Court Opinion

ID: 9736790
Source: CourtListenerOpinion
Date Created: 2023-08-26 19:06:41.320067+00
Date Added: 2024-06-11T07:23:54.689974
License: Public Domain

O’Sullivan, J.
(concurring). I concur in the result on the basis of the dogmatic proposition, with which the opinion begins its legal discussion, that “one who by exploding dynamite causes damage to another’s property through flying debris is absolutely liable for that damage irrespective of whether he was negligent. . . .” This principle makes an insurer of the blaster, and rightly so. Exner v. Sherman Power Construction Co., 54 F. 2d 510, 512. Dynamite is an intrinsically dangerous substance. Worth v. Dunn, 98 Conn. 51, 60, 118 A. 467; Norwalk Gaslight Co. v. Norwalk, 63 Conn. 495, 527, 28 A. 32. The possibility of its doing damage is great. The blaster should be subjected to absolute liability for injury to any property caused by the potentially destructive energy of a force which he has intentionally released.
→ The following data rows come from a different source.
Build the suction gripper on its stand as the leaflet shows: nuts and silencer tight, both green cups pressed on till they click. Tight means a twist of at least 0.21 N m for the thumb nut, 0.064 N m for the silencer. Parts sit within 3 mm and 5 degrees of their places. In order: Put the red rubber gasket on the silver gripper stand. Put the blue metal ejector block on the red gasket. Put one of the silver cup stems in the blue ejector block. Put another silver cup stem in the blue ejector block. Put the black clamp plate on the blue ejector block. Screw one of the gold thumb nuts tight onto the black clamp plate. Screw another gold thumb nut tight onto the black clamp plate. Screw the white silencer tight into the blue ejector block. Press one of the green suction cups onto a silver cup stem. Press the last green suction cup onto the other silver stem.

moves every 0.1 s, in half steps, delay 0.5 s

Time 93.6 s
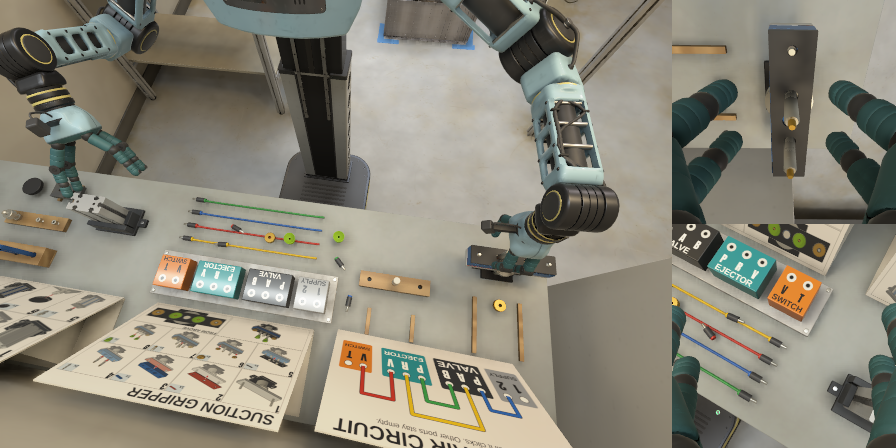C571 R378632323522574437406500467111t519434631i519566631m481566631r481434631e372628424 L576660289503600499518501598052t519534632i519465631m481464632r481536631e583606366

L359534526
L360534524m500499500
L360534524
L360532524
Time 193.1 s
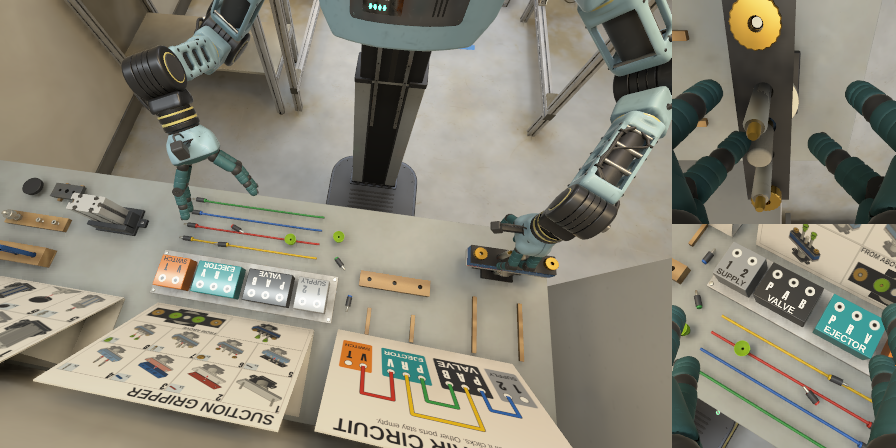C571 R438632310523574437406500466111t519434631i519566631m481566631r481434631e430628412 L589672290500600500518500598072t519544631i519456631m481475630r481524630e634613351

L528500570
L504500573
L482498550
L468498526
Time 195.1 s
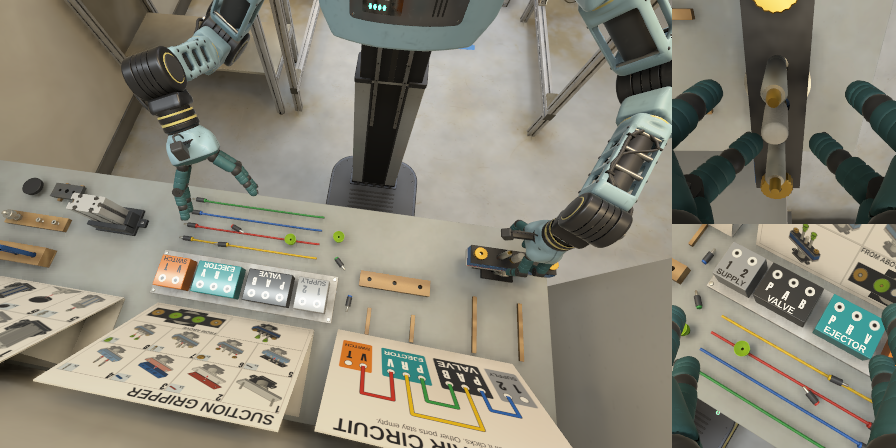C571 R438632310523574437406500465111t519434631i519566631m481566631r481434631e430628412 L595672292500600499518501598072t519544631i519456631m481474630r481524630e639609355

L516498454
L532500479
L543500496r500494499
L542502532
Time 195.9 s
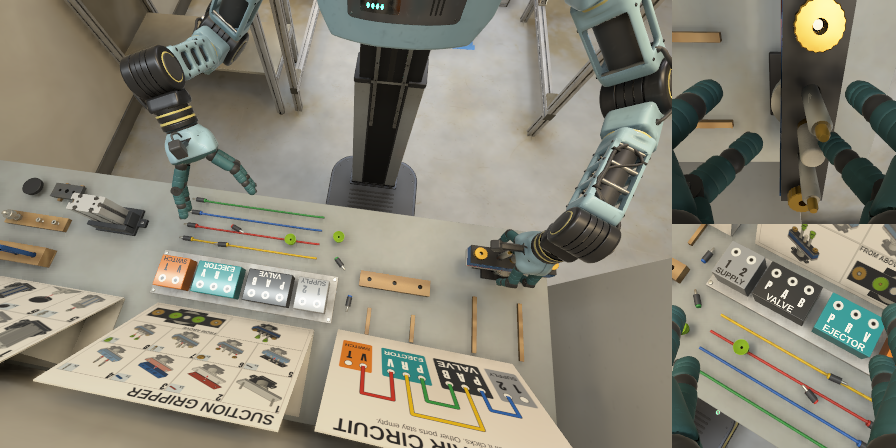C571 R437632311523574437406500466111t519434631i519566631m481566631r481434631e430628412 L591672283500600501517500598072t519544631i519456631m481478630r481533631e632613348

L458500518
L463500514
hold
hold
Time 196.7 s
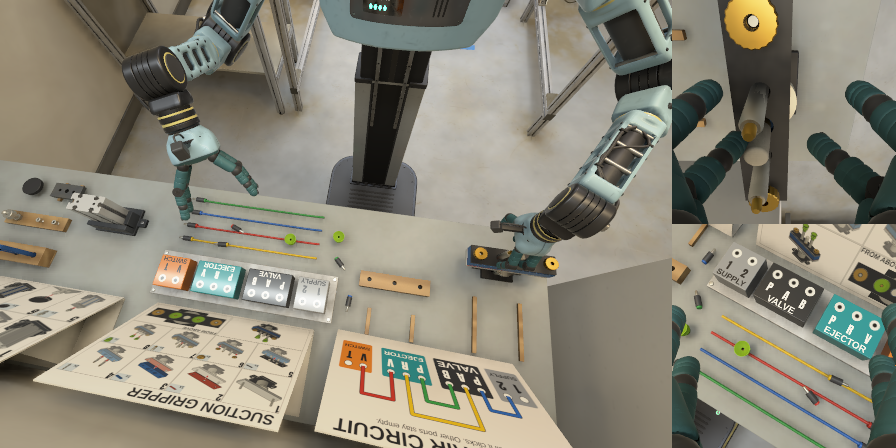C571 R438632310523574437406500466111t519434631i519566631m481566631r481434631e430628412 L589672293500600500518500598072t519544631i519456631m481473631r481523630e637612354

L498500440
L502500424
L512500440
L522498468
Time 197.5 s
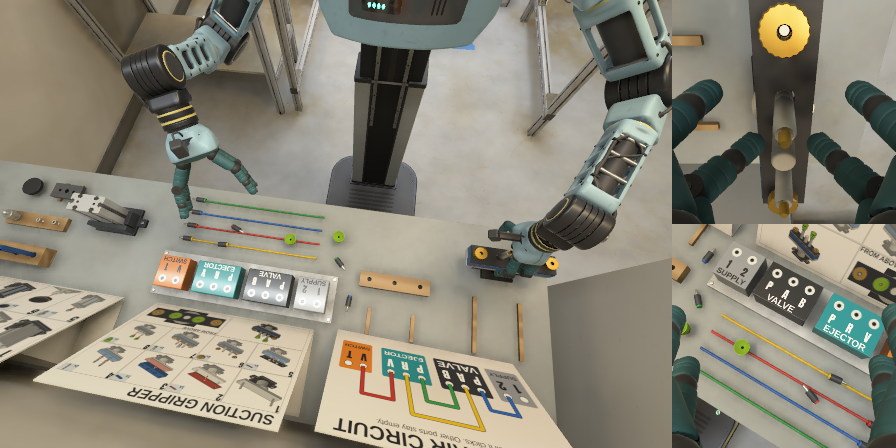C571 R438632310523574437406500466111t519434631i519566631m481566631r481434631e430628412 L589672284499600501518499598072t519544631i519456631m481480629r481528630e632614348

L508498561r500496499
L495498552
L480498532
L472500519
If I understand the opinion correctly, it makes liability absolute only when dynamite is used “in such a way as will necessarily or obvi*577ously expose the {property] of another to the danger of probable injury.” This means, inferentially, that under circumstances which do not fall within the quoted phrase liability is conditioned on negligence. This emasculates the principle that the blaster acts at his peril. It reaches a result with which I am not in accord.